What is your arduino board? It looks like it is by design. Maybe ELClient should inform esp-link about buffer size first. Have found some patch for this (simmilar problem) maybe we can use it.

maciejs20 commented 4 years ago

This is arduino nano, but it does not matter. The buffer size is hardcoded into main HardwareSerial.h standard arduino library - so the problem is valid for all AVR boards:

#if ((RAMEND - RAMSTART) < 1023)
#define SERIAL_TX_BUFFER_SIZE 16
#else
#define SERIAL_TX_BUFFER_SIZE 64
#endif
#endif
#if !defined(SERIAL_RX_BUFFER_SIZE)
#if ((RAMEND - RAMSTART) < 1023)
#define SERIAL_RX_BUFFER_SIZE 16
#else
#define SERIAL_RX_BUFFER_SIZE 64
#endif

Esp-Link may not expect the board to accept anything above 64bytes...

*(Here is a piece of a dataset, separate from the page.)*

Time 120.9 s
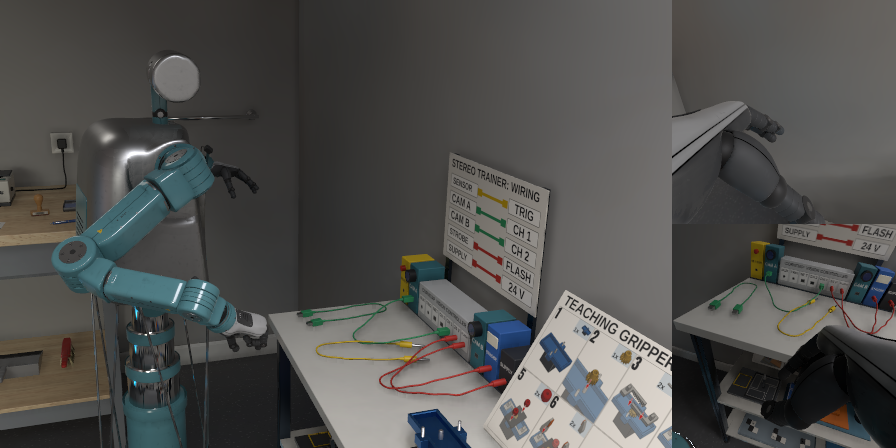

uzi18 commented 4 years ago

ok will try to investigate this, please change markings of log in first post as code, it will be more readable

uzi18 commented 4 years ago

found @dannybackx patch but it is for REST https://github.com/jeelabs/el-client/pull/37/commits/24f14c0bb340afc5330d00bf8f999fe08bd71502

I think we need first pass receive buffer size during SYNC, and if pkt is more than size of buf split it and send.